Red Alert: Major Meltdown Imminent!

Received this troubling email from Martin Weiss today. For those of you who follow Martin's work, you know he's been "on-the mark" in forecasting many aspects of this massive, unfolding economic crisis.

Money and Markets, Martin Weiss, Ph.D., 02-23-09

The nation’s largest banks are so close to collapse and the world economy is coming unglued so rapidly, a major Wall Street meltdown is now imminent.

Specifically, it’s now increasingly likely that virtually all of our forecasts of recent months could come to pass in a very short period of time, including …

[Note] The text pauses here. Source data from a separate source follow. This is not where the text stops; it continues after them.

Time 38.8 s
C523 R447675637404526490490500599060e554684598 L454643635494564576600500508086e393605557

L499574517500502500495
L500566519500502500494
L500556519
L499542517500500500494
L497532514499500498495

  • Stock market crash: A swift plunge in stocks to about 5000 on the Dow, 500 on the S&P 500 and 900 on the Nasdaq … or lower. (For our reasons, see “Stocks to fall AT LEAST another 40%!“)
  • Corporate bankruptcies: A chain reaction of Chapter 11 filings or federal takeovers, including not only General Motors and Chrysler, but also Ann Taylor, Best Buy, Jet Blue, Macy’s, Saks Fifth Avenue, Sears, Toys “R” Us, U.S. Airways and even giants like Ford or General Electric.
  • Megabank failures: Bankruptcies or nationalization not only of Citigroup and Bank of America, but also JPMorgan Chase and HSBC. (See my January issue, “Megabanks Could Fail Despite Federal Aid.”)
  • Nationwide epidemic of small and medium-sized bank failures: Outright FDIC takeovers, with little prospect of nationalization. (I’ll give you a link to our free guide with a more extensive list in a moment.)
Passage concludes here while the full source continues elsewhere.